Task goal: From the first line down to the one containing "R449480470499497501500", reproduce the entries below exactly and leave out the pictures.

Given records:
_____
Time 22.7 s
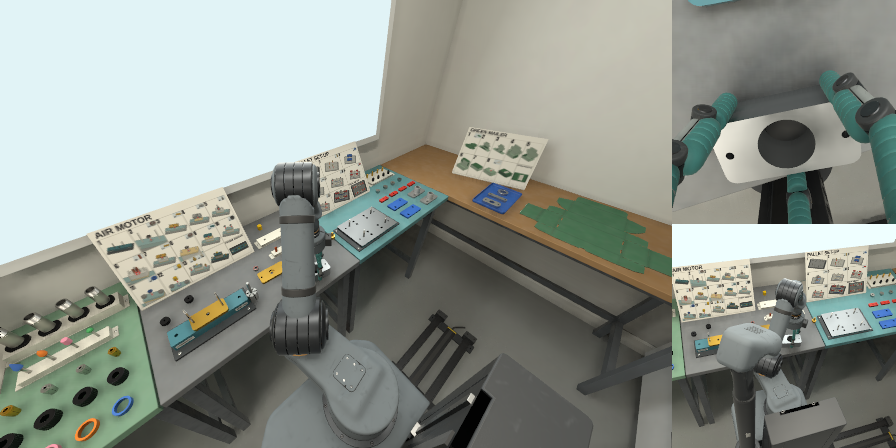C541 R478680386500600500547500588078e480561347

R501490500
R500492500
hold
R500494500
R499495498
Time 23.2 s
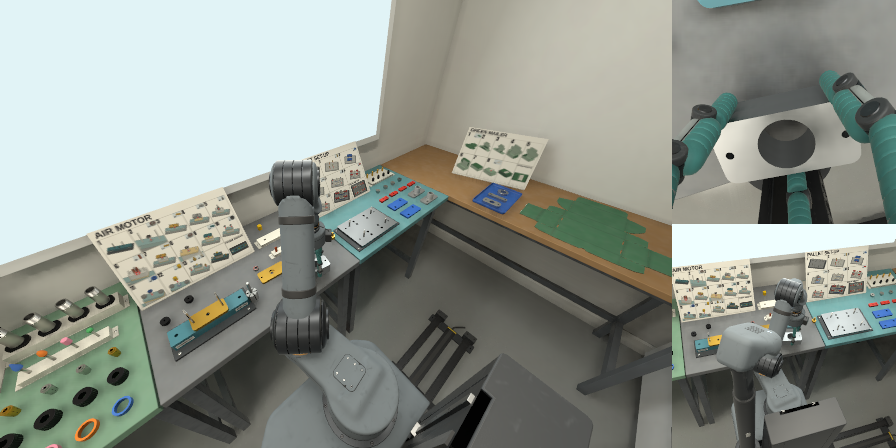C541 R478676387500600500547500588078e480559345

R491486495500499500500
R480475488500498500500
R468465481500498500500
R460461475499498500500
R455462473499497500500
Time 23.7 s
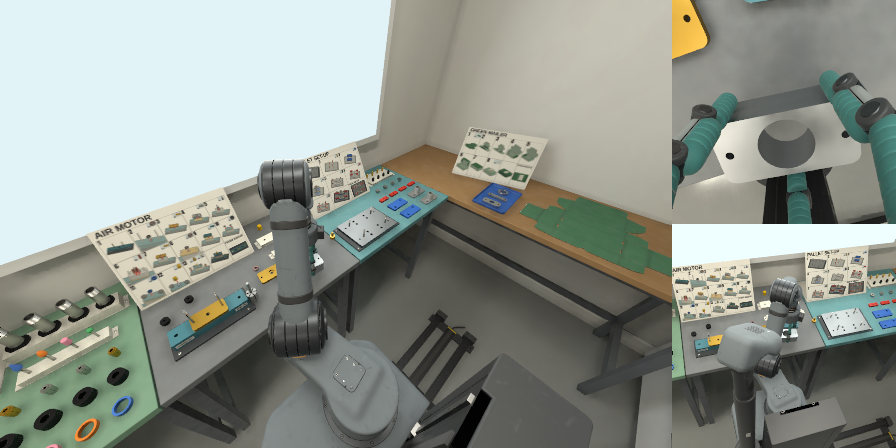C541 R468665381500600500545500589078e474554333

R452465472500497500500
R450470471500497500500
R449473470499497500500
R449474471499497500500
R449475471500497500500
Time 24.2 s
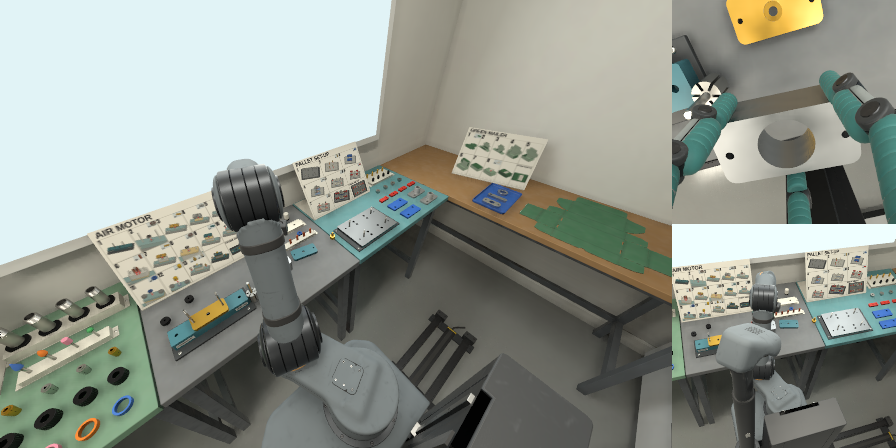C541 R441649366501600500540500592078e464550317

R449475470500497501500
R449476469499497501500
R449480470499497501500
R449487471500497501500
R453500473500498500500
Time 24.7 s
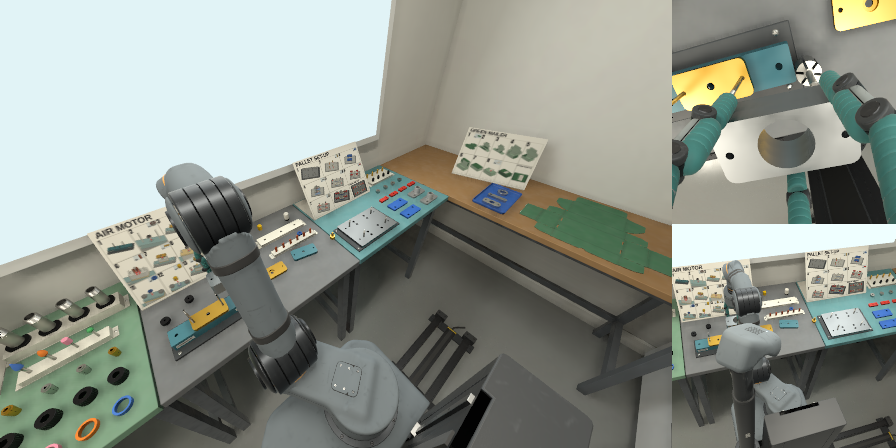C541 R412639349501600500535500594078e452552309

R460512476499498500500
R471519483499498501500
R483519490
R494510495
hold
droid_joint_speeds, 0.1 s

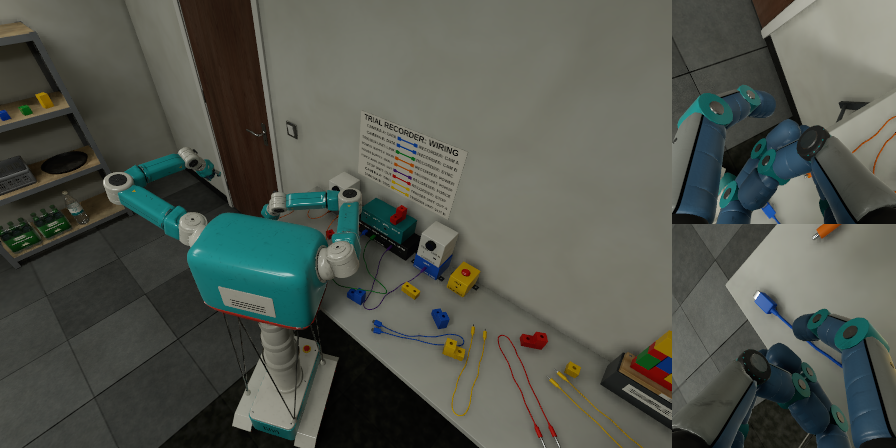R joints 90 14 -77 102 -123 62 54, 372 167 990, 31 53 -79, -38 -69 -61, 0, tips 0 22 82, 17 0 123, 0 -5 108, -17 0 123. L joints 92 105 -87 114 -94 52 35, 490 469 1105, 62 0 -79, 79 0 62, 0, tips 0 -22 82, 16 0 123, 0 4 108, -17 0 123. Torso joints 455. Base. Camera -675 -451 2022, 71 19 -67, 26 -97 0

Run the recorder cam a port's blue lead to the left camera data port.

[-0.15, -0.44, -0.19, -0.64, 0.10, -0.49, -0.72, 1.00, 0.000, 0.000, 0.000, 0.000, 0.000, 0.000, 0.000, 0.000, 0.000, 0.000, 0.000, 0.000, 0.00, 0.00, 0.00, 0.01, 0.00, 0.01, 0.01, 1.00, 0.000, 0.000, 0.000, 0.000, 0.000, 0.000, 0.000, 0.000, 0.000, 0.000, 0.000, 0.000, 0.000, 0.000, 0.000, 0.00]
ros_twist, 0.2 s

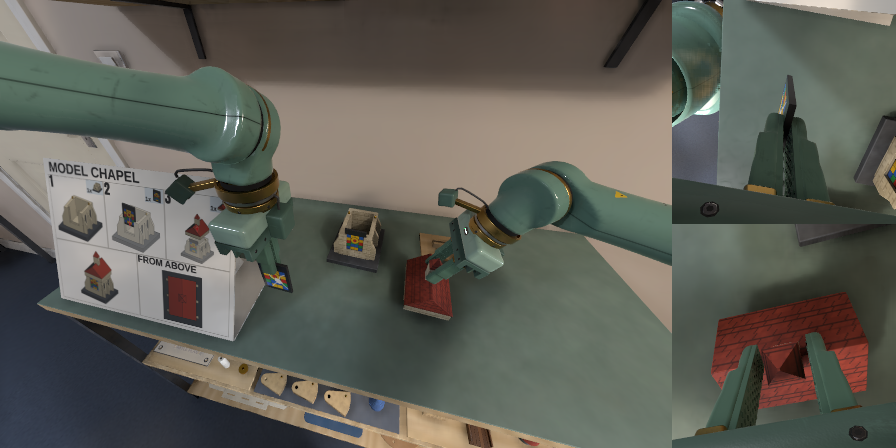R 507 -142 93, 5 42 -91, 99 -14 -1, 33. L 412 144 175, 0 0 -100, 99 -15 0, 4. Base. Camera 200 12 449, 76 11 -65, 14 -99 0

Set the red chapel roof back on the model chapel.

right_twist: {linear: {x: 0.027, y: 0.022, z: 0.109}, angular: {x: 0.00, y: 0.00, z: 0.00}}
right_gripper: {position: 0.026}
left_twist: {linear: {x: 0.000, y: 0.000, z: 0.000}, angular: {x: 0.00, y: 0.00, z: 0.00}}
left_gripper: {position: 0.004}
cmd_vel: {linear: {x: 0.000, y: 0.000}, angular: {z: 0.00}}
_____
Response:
Time 22.7 s
C541 R478680386500600500547500588078e480561347

R501490500
R500492500
hold
R500494500
R499495498
Time 23.2 s
C541 R478676387500600500547500588078e480559345

R491486495500499500500
R480475488500498500500
R468465481500498500500
R460461475499498500500
R455462473499497500500
Time 23.7 s
C541 R468665381500600500545500589078e474554333

R452465472500497500500
R450470471500497500500
R449473470499497500500
R449474471499497500500
R449475471500497500500
Time 24.2 s
C541 R441649366501600500540500592078e464550317

R449475470500497501500
R449476469499497501500
R449480470499497501500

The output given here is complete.